Au temps passé quant Nature me fist En ce monde venir, elle me mist Premierement tout en la gouvernance D'une Dame qu'on appeloit Enfance; En lui faisant estroit commandement De me nourrir, et garder tendrement, Sans point souffrir soing ou merencolie, Aucunement me tenir compaignie; Dont elle fist loyaument son devoir; Remercier l'en doy pour dire voir.
En cest estat, par ung temps me nourry, Et apres ce, quant je fu enforcy, Ung messaigier qui Aage s'appella, Une lectre de creance bailla A Enfance, de par Dame Nature, Et si lui dist que plus la nourriture De moy n'auroit, et que Dame Jeunesse Me nourriroit, et seroit ma maistresse; Ainsi du tout Enfance delaissay, Et avecques Jeunesse m'en alay.
Quant Jeunesse me tint en sa maison, Ung peu avant la nouvelle saison, En ma chambre s'en vint ung bien matin, Et m'esveilla le jour saint Valentin, En me disant: Tu dors trop longuement, Esveille toy, et aprestes briefment, Car je te vueil avecques moy mener Vers ung seigneur dont te fault acointer, Lequel me tient sa servante tres chiere; Il nous fera, sans faillir, bonne chiere.
Je respondy: Maistresse gracieuse, De lye cueur et voulenté joyeuse, Vostre vouloir suy content d'acomplir; Mais humblement je vous vueil requerir Qu'il vous plaise le nom de moy nommer De ce seigneur dont je vous oy parler, Car s'ainsi est que sienne vous tenez, Sien estre vueil, se le me commandez; Et en tous faiz vous savez que desire Vous ensuir, sans en riens contredire.

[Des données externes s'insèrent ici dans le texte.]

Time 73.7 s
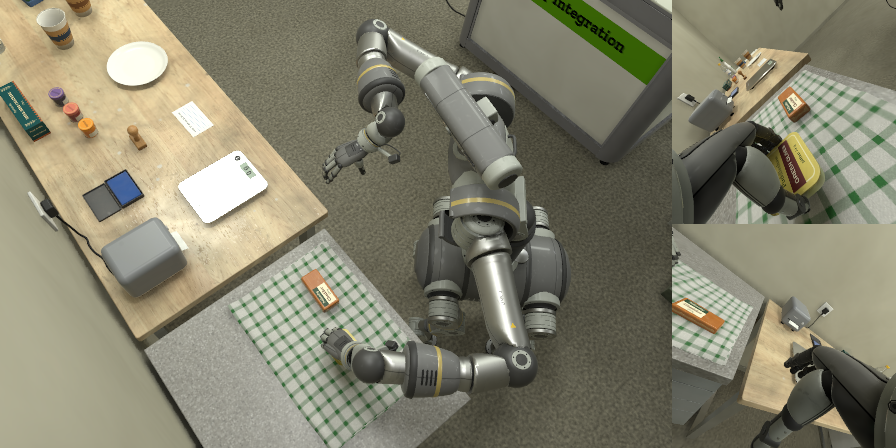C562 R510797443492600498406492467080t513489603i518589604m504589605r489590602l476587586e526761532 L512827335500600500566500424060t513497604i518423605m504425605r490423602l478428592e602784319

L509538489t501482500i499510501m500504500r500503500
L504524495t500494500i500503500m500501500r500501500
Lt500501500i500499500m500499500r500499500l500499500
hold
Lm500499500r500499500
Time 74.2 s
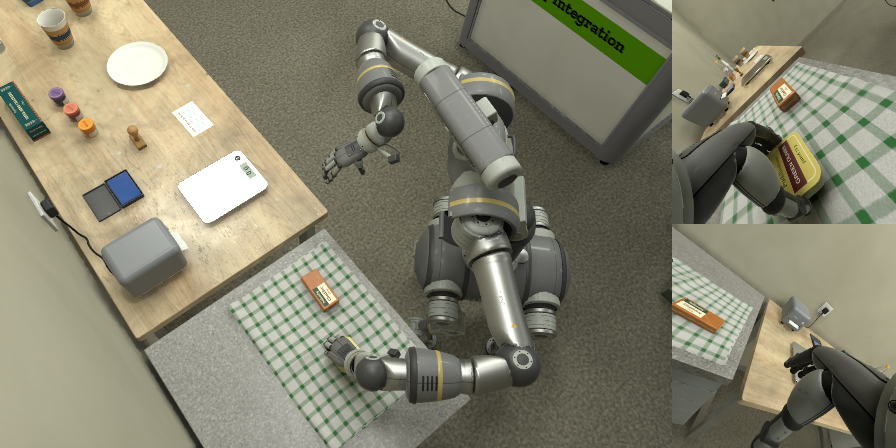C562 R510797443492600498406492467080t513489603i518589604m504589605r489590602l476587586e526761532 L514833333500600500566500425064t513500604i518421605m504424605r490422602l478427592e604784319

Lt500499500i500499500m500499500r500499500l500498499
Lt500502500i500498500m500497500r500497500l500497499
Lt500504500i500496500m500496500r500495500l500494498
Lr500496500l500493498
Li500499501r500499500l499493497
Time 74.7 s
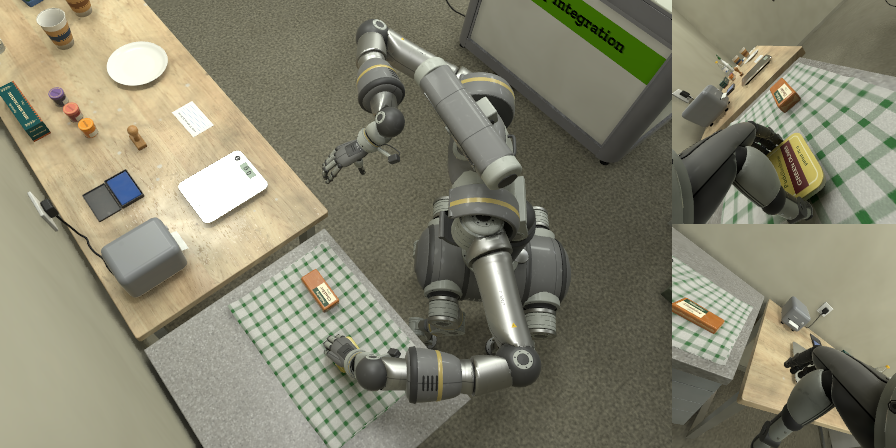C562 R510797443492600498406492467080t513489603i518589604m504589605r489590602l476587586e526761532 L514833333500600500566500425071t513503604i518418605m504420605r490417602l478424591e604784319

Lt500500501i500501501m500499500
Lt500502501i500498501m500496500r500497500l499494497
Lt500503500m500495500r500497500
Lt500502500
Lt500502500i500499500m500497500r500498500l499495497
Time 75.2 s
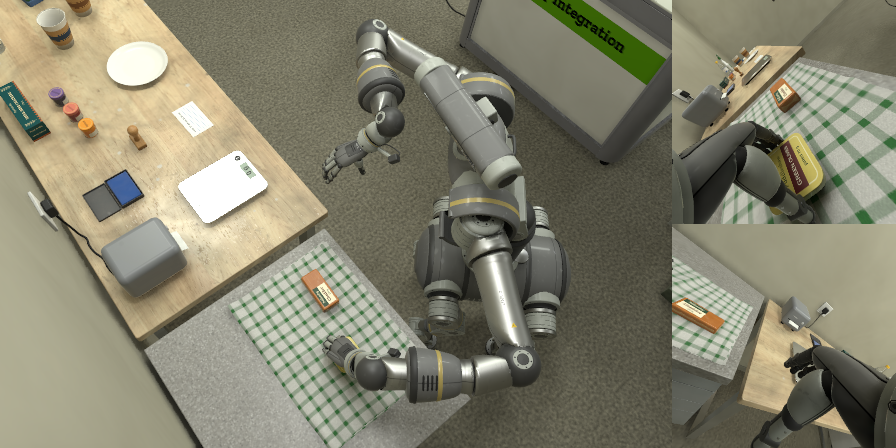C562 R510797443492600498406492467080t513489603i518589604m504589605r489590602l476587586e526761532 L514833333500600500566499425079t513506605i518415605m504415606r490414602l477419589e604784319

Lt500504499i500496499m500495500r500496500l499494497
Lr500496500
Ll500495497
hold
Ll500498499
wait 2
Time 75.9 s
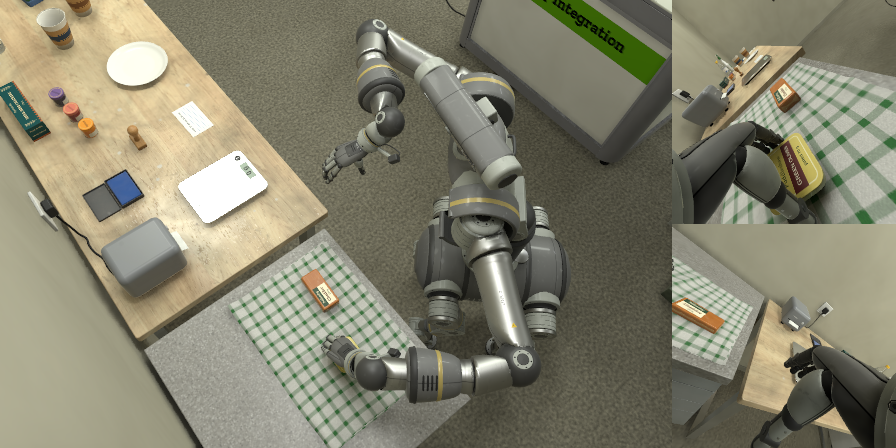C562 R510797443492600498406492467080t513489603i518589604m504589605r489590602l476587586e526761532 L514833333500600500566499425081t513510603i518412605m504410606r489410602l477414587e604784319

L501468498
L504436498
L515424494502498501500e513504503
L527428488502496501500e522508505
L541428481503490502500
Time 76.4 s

Puis qu'ainsy est, dist elle, mon enfant, Que de savoir son nom desirez tant, Saichiez de vray que c'est le Dieu d'amours Que j'ay servy, et serviray tousjours, Car de pieca suy de sa retenue, Et de ses gens, et de lui bien congneue, Oncques ne vis maison, jour de ta vie, De plaisans gens si largement remplie; Je te feray avoir d'eulx acointance, Là trouverons de tous biens habondance.
Du Dieu d'amours quand parler je l'oy. Aucunement me trouvay esbahy; Pour ce lui dis: Maistresse, je vous prie Pour le present que je n'y voise mie, Car j'ay oy à plusieurs raconter Les maulx qu'Amour leur a fait endurer, En son dangier bouter ne m'oseroye, Car ses tourmens endurer ne pourroye; Trop jeune suy pour porter si grant fais, Il vaulx trop mieulx que je me tiengne en pais.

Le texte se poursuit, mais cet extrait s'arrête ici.